4. The method according to claim 1, wherein the container is a syringe and the stopper is a plunger.
5. The method according to claim 1, further comprising transporting the container using an electric rotary table or star wheel in response to a command generated by one or more processors.
6. The method according to claim 1, further comprising inverting the container in response to a command generated by one or more processors such that the stopper is below the sample.

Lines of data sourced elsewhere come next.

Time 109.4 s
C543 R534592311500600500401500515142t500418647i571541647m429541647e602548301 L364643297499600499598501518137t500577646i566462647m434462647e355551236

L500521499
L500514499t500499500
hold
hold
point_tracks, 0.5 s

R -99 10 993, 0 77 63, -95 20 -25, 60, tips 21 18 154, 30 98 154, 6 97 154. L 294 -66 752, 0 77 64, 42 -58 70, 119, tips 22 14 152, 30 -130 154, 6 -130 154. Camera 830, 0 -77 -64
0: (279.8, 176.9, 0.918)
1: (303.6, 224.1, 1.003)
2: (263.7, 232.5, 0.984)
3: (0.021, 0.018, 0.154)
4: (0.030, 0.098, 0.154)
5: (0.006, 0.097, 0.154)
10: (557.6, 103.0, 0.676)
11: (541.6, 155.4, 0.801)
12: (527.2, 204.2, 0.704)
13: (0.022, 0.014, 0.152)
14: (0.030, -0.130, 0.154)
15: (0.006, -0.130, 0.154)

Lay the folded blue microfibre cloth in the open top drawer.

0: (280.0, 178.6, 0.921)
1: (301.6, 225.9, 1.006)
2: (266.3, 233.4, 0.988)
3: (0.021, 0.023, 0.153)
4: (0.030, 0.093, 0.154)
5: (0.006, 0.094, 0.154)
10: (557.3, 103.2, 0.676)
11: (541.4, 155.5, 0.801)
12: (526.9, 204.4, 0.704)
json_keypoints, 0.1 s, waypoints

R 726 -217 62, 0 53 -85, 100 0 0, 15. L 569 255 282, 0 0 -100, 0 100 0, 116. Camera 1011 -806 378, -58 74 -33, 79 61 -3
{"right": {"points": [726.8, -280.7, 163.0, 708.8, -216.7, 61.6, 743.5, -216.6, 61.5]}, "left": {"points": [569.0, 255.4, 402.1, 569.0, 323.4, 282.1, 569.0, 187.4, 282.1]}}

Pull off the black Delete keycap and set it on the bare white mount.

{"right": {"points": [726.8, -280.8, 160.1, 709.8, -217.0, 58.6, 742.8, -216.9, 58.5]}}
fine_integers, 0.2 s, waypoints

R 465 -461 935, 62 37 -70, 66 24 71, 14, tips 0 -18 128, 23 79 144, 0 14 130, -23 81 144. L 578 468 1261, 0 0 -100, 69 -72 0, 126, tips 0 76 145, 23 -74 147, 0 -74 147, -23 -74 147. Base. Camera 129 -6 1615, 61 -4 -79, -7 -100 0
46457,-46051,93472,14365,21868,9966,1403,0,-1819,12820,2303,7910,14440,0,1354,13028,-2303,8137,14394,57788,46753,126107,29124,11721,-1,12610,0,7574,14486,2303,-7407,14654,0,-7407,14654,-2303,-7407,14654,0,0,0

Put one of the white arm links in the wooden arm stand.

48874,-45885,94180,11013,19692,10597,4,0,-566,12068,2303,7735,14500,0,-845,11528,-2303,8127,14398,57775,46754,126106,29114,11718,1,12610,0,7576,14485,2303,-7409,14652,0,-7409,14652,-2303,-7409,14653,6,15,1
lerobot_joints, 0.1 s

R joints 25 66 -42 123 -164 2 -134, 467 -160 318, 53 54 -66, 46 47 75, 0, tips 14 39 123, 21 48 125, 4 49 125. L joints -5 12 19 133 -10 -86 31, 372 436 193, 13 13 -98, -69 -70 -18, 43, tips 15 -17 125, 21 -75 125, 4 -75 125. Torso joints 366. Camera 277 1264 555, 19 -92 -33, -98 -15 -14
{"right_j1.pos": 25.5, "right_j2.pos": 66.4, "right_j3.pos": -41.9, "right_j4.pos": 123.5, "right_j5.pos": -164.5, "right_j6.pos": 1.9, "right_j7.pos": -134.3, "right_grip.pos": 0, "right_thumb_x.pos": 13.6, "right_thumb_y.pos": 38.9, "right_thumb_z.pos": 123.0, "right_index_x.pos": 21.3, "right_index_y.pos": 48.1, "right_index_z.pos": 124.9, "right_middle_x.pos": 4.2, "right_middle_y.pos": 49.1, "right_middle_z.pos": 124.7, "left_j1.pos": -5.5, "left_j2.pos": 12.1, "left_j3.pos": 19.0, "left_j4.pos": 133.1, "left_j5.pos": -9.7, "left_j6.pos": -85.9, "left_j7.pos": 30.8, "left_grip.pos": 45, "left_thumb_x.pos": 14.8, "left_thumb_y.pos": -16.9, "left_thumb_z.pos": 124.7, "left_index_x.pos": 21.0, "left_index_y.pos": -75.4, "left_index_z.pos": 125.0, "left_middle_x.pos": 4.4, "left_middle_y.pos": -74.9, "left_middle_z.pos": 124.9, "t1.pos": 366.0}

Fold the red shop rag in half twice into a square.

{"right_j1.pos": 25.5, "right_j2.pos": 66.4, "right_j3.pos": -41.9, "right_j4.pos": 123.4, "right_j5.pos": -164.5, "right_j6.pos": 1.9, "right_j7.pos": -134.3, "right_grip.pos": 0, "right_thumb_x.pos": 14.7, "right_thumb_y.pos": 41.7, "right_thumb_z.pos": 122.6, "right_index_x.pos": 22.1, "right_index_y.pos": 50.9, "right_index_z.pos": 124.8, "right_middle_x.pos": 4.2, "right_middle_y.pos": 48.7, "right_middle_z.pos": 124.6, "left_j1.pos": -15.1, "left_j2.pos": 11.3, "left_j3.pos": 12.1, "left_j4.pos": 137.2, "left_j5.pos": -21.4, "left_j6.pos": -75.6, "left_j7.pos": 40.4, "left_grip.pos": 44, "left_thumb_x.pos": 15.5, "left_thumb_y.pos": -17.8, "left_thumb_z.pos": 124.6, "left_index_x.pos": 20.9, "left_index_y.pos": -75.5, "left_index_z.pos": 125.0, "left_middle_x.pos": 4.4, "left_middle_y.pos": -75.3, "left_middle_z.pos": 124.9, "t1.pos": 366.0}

7. The method according to claim 1, wherein spinning the container includes rotating the container at least 360 degrees about the central axis of the container in response to a command generated by one or more processors.
8. The line scan camera is a first line scan camera, the plurality of images are a first plurality of images, the container is a first container, the two-dimensional image is a first two-dimensional image, and the method is While the first line scan camera is being directed, the second line scan camera is also directed relative to the second container via the one or more processors so that it is angled upward with respect to the horizontal plane so that it matches or approximates the inclination of the stopper of the second container. The first container is spun while the second container is spun via one or more processors, While capturing the first plurality of images, and while the second container is spinning, the second line scan camera captures a second plurality of images of the stopper of the second container, wherein each of the second plurality of images corresponds to a different rotational position of the second container. A second two-dimensional image is generated based on at least the second plurality of images via one or more processors. The method according to claim 1, further comprising:
9. The method according to claim 1, further comprising training the neural network via the one or more processors using a labeled two-dimensional image of the stopper edge of the container before processing the pixels of the two-dimensional image.
10. The method according to claim 9, comprising training the neural network using labeled two-dimensional images of containers containing samples, including different types, numbers, sizes, and locations of objects.
11. An automated visual inspection system, Line scan camera and Positioning hardware configured to orient the line scan camera over a container containing a sample, to angle the line scan camera upward with respect to the horizontal plane so that it aligns with or approximates the inclination of the container's stopper, and to spin the container while it is oriented in this manner; A memory for storing instructions, wherein, when an instruction is executed by one or more processors, the memory causes the one or more processors to execute the method according to any one of claims 1 to 4, 6, 7, 9, or 10. An automated visual inspection system equipped with the following features.
12. The automatic visual inspection system according to claim 11, wherein the positioning hardware includes an electric rotary table or a star wheel, and the container is oriented by transporting the container using the electric rotary table or the star wheel.
13. The line scan camera is the first line scan camera, the plurality of images are the first plurality of images, the container is the first container, the positioning hardware is the first positioning hardware, the two-dimensional image is the first two-dimensional image, and the output data is the first output data. The automated visual inspection system according to claim 11, further comprising a second line scan camera and a second positioning hardware configured to orient the second line scan camera with respect to a second container containing a second sample, such that the second line scan camera is angled upward with respect to the horizontal plane so that it aligns with or approximates the inclination of a stopper of the second container, and to spin the second container while it is oriented in this manner.